Sometime back, using the Spring Framework and jUnit 4.x was not very elegant. Spring only supported dependency injection by sub-classing their AbstractDependencyInjectionSpringContextTests class. The coolest thing about jUnit 4.x was the implementation of annotations and the elimination of the requirement to extend the jUnit TestCase class. Obviously, this was considered an issue by many people, as several projects created their own solutions for jUnit 4.x integration. One such implemenation was Unitils, which I used on several projects. I did not take advantage of all of the Unitils features (Mock Objects, JPA, or DBUnit integration), only the dependency injection and a little of the Hibernate and Transaction management support.

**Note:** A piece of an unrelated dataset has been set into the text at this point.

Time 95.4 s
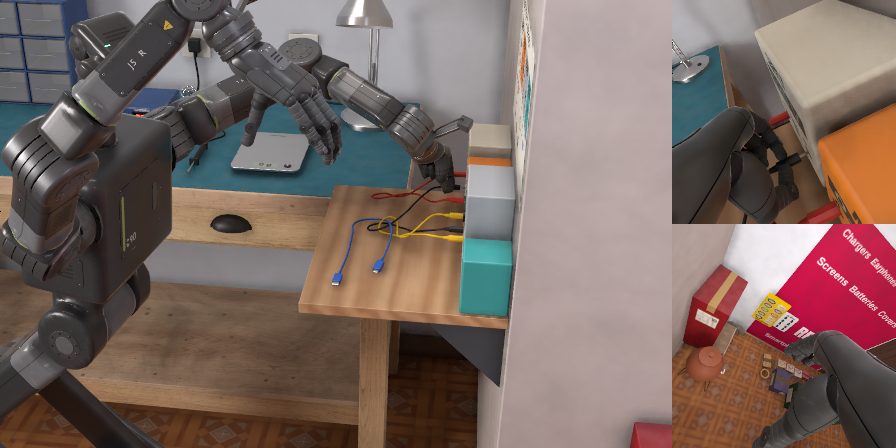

Someone recently hipped me to the fact, that somewhere along the way, Spring finally added support for jUnit 4.x. I wanted to see if I could possibly eliminate the need to Unitils. Only have only played with the integration for short time, but it appears to do what is required. The only real issue I encountered was having to downgrade from jUnit 4.5 to jUnit 4.4. Unfortunately jUnit 4.5 broke the integration, and will not work. However, moving back to jUnit 4.4 solved all of the issues.
The basic class level annotations that you need to be aware of are @RunWith(SpringJUnit4ClassRunner.class) and @ContextConfiguration(locations = { “/com/sample/resources/applicationContext.xml” }). I have seen the @RunWith annotation used by many new jUnit extensions, it seems pretty cool. The ContextConfiguration is pretty obvious, you can provide a list of XML files which contain your Spring context
Next you can simple provide the @Autowired or @Resource annotation to your test class properties. Spring will then inject those objects for you at execution time. They did provide the @Qualifier(“alternateBeanName”) annotation which allows you to remove possible ambiguity.
One thing that was not entirely obvious to me was the @TestExecutionListeners annotation. One of the Spring examples had it set to {}, which effectively turns off the dependency injection. It would have best to leave it out! Anyway, there are several other Listeners that you might want to be aware of, such as dealing with Transactions and a dirty spring context.
On of the more interesting annotations, (which was not in Unitils) was the idea of making tests specific to an environment. While this is probably not that common, I have had situations where I can only run a test in the CI (Continuous Integration) environment, or maybe only I only want it to run on my development box. The @IfProfileValue annotaion provides this ability. The default implementation allows you to do simple “if logic” base on Java properties. It is also possible to define your own configuration (something that determines the value of the requested attributes) class, using the @ProfileValueSourceConfiguration(Include.class). Pretty cool, I can actually see using this feature in the future.
There are plenty of other annotations that will be useful, such as @BeforeTransaction, @AfterTransaction, @Rollback, and @NotTransactional.
I believe that the @RunWith and @ProfileValueSourceConfiguration annotations can be very useful in building a consistency unit test strategy, effectively hiding much of the noise associated with most jUnits (noise = configuration and setup tasks). Personally, I find jUnit 4.x much more elegant that the original (pre 4.x) strategy, providing a much cleaner implementation.
I believe that unit testing is essential to projects, and will continue on my personal mission to push for Test Driven Development. I truly believe that done right, “Testing is basically Free”… especially when you consider the integration environments provided by Spring and development tools such as Eclipse. How can anyone afford NOT to test? Enough soapbox for the day, here was yet another little TDD article.